Ночь протекла в пищеварении сомнений, перемежавшихся урывочным сном. Лежа в шуршащей темноте, напоенной ароматами сухих трав, Гвендолин терялась в воспоминаниях, воскрешая каждый мимолетный взгляд Айхе, брошенный в ее сторону, каждое его слово, каждое движение. Розовые романтические грезы перемежались суровыми реалиями и лопались, словно мыльные пузыри, под наплывами страха. Безумно хотелось довериться Нанну с ее оптимистичными прогнозами, но, к несчастью, у Гвендолин имелось собственное мнение, старательно взращенное подростковыми комплексами и объективной, как ей казалось, самооценкой. Трудно в одночасье поменять мнение о том, к чему давно привыкла. О, нет, она никогда не считала себя уродиной, недостойной чужого внимания. Но именно сейчас, именно перед Айхе ощущение собственного несовершенства неожиданно низвергло ее в пучины отчаяния.

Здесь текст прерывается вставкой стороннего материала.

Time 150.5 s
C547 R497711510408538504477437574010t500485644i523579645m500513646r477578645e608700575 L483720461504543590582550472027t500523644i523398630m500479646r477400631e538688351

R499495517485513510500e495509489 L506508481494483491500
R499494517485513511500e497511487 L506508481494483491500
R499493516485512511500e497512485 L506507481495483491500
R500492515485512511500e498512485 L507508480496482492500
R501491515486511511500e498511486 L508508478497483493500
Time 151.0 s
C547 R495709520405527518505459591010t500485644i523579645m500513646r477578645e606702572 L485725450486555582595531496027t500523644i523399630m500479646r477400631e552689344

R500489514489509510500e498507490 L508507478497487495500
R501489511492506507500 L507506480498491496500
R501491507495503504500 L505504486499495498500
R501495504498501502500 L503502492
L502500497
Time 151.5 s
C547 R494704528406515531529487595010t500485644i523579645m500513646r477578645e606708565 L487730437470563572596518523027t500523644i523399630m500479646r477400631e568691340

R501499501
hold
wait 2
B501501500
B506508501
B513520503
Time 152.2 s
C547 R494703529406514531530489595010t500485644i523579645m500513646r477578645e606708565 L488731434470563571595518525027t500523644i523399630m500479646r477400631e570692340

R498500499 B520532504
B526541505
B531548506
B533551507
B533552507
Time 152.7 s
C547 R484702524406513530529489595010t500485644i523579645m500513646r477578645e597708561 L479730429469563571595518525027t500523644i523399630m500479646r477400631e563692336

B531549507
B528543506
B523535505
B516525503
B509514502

Гвендолин чудилось, будто каждый ее мелкий недостаток, будь то выпирающие ключицы или тощие лодыжки, раздается в размерах до слоновьих величин и грубо тычет Айхе в нос. Гвендолин чудилось, будто Нанну просто подтрунивает над ней, как и весь этот жестокий волшебный мир. Как и Айхе, приглашающий на прогулку, на которую сам не собирается, и видящий насквозь всю ее мятущуюся наивную душу. Его внимание — не более чем снисходительная жалость господина к прислуге, или, если уж совсем размечтаться, брата к непутевой сестренке, не внявшей вразумлениям. Как же Гвендолин смела рассчитывать на большее?.. Да и на что, если уж честно, она рассчитывала? Айхе заметно старше, охота ему возиться с сопливой девочкой? Что в ней сейчас могло привлечь его внимание, кроме глупых детских выходок с подглядыванием и ревнивыми истериками?
Изнемогая под грузом самоуничижения, Гвендолин тяжко вздыхала, то ворочаясь на жестком, колючем матрасе, набитом сеном, то вскакивая и подбираясь к окну, чтобы глотнуть свежего воздуха. Ночь тянулась, как резина, голова болезненно пухла от страданий. Гвендолин периодически ловила себя на сочувствии к героине злополучного романа, влюбленной в смазливого вампира. Как же тяжко, оказывается, было ей, бедняжке, убежденной в собственной никчемности!.. Захлебываясь душно-мятным воздухом, дрейфуя в море воспоминаний, сомнений и бредовых фантазий, Гвендолин наконец погрузилась в пучины дурных сновидений. Ей снился умопомрачительный вампир, флиртующий с гарпиями, и огненная саламандра, мывшая посуду в бурлящем котле со слизнями.
И все же наутро, поднявшись с тяжелой головой и отекшим лицом, Гвендолин решила последовать совету Нанну. Тщательно умылась холодной водой, стряхивая призрачные тенета минувшей ночи, ещё более тщательно разделила волосы на аккуратные локоны и затянула на затылке тугой узел: работать с растрепанной гривой было неудобно, а когда понадобится, кичку можно будет распустить, и даже расческа не потребуется.